Opening other PId’s we can find the Java thread that has the lock on this resource. The culprit will look like:
"Thread-133346" prio=10 tid=0x00007fec40ac7800 nid=0x747e runnable [0x00007fec17cc4000]
java.lang.Thread.State: RUNNABLE
at java.lang.Thread.<init>(Thread.java:234)
at org.apache.hadoop.ipc.Client$Connection.<init>(Client.java:396)
at org.apache.hadoop.ipc.Client.getConnection(Client.java:1452)
- locked <0x0000000600f2e770> (a java.util.Hashtable)
at org.apache.hadoop.ipc.Client.call(Client.java:1381)
at org.apache.hadoop.ipc.Client.call(Client.java:1363)
at org.apache.hadoop.ipc.ProtobufRpcEngine$Invoker.invoke(ProtobufRpcEngine.java:215)

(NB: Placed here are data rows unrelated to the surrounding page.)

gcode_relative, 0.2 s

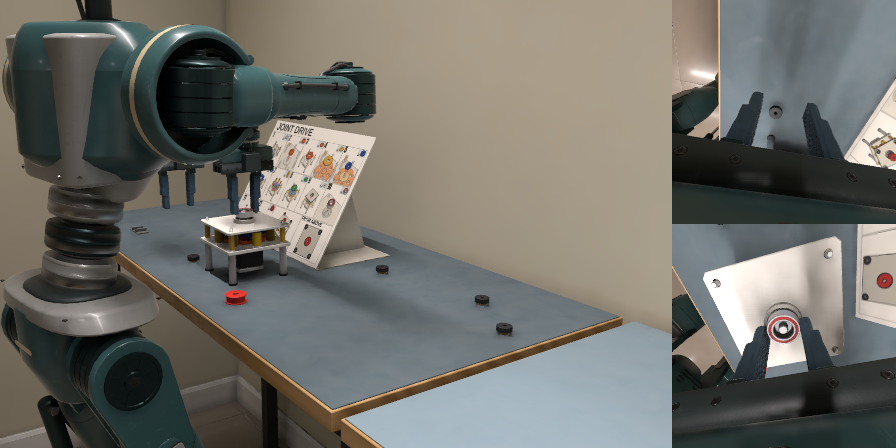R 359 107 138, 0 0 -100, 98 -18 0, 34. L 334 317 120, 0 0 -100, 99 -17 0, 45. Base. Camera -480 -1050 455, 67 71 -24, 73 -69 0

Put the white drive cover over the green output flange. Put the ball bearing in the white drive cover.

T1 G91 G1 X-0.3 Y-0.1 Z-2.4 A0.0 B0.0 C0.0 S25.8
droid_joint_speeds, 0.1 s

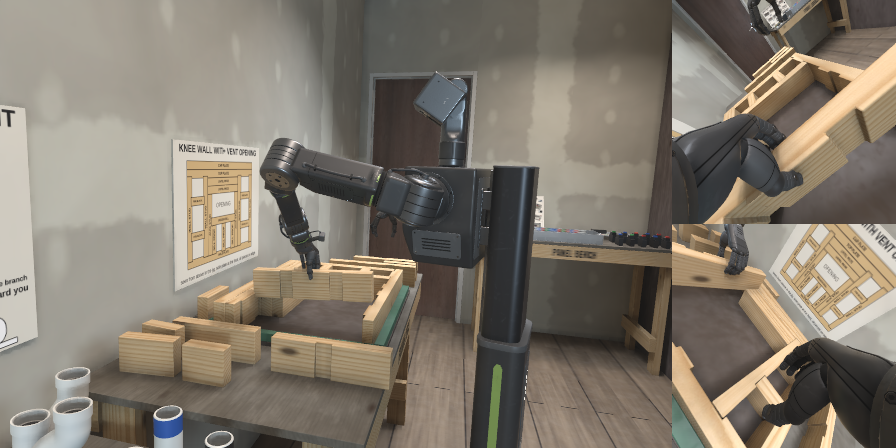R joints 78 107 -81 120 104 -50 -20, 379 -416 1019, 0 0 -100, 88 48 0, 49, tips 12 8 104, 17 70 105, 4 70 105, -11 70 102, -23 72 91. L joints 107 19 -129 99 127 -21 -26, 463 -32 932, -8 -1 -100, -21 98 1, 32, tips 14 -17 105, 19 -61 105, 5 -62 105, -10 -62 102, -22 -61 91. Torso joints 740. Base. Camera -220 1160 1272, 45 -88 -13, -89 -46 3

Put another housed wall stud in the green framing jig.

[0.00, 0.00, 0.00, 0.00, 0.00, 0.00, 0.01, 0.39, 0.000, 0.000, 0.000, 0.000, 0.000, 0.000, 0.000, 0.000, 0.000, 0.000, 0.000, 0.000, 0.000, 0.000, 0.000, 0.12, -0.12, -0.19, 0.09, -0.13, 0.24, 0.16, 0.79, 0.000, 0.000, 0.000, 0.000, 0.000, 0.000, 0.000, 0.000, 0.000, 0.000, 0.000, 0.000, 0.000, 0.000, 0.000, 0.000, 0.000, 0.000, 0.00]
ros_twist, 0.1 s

at com.sun.proxy.$Proxy42.getApplicationReport(Unknown Source)
at org.apache.hadoop.yarn.api.impl.pb.client.ApplicationClientProtocolPBClientImpl.getApplicationReport(ApplicationClientProtocolPBClientImpl.java:163)
at sun.reflect.GeneratedMethodAccessor39.invoke(Unknown Source)
at sun.reflect.DelegatingMethodAccessorImpl.invoke(DelegatingMethodAccessorImpl.java:43)
at java.lang.reflect.Method.invoke(Method.java:606)
at org.apache.hadoop.io.retry.RetryInvocationHandler.invokeMethod(RetryInvocationHandler.java:190)
at org.apache.hadoop.io.retry.RetryInvocationHandler.invoke(RetryInvocationHandler.java:103)
at com.sun.proxy.$Proxy43.getApplicationReport(Unknown Source)
at org.apache.hadoop.yarn.client.api.impl.YarnClientImpl.getApplicationReport(YarnClientImpl.java:291)
at org.apache.hadoop.mapred.ResourceMgrDelegate.getApplicationReport(ResourceMgrDelegate.java:294)
at org.apache.hadoop.mapred.ClientServiceDelegate.getProxy(ClientServiceDelegate.java:152)
at org.apache.hadoop.mapred.ClientServiceDelegate.invoke(ClientServiceDelegate.java:319)
- locked <0x0000000733033970> (a org.apache.hadoop.mapred.ClientServiceDelegate)
at org.apache.hadoop.mapred.ClientServiceDelegate.getJobStatus(ClientServiceDelegate.java:419)
at org.apache.hadoop.mapred.YARNRunner.getJobStatus(YARNRunner.java:532)
at org.apache.hadoop.mapreduce.Job$1.run(Job.java:314)
at org.apache.hadoop.mapreduce.Job$1.run(Job.java:311)
at java.security.AccessController.doPrivileged(Native Method)
at javax.security.auth.Subject.doAs(Subject.java:415)
at org.apache.hadoop.security.UserGroupInformation.doAs(UserGroupInformation.java:1548)
at org.apache.hadoop.mapreduce.Job.updateStatus(Job.java:311)
- locked <0x0000000733032e20> (a org.apache.hadoop.mapreduce.Job)
at org.apache.hadoop.mapreduce.Job.getJobState(Job.java:347)
at org.apache.hadoop.mapred.JobClient$NetworkedJob.getJobState(JobClient.java:295)
- locked <0x0000000733032e10> (a org.apache.hadoop.mapred.JobClient$NetworkedJob)
at org.apache.hadoop.hive.ql.exec.mr.HadoopJobExecHelper.progress(HadoopJobExecHelper.java:244)
at org.apache.hadoop.hive.ql.exec.mr.HadoopJobExecHelper.progress(HadoopJobExecHelper.java:547)
at org.apache.hadoop.hive.ql.exec.mr.ExecDriver.execute(ExecDriver.java:426)
at org.apache.hadoop.hive.ql.exec.mr.MapRedTask.execute(MapRedTask.java:136)
at org.apache.hadoop.hive.ql.exec.Task.executeTask(Task.java:153)
at org.apache.hadoop.hive.ql.exec.TaskRunner.runSequential(TaskRunner.java:85)
at org.apache.hadoop.hive.ql.exec.TaskRunner.run(TaskRunner.java:72)
This kind of Blocked Status is not technically a Deadlock, but just a thread blocking other threads: locked status for a resource while many other objects start queuing waiting for the same resource.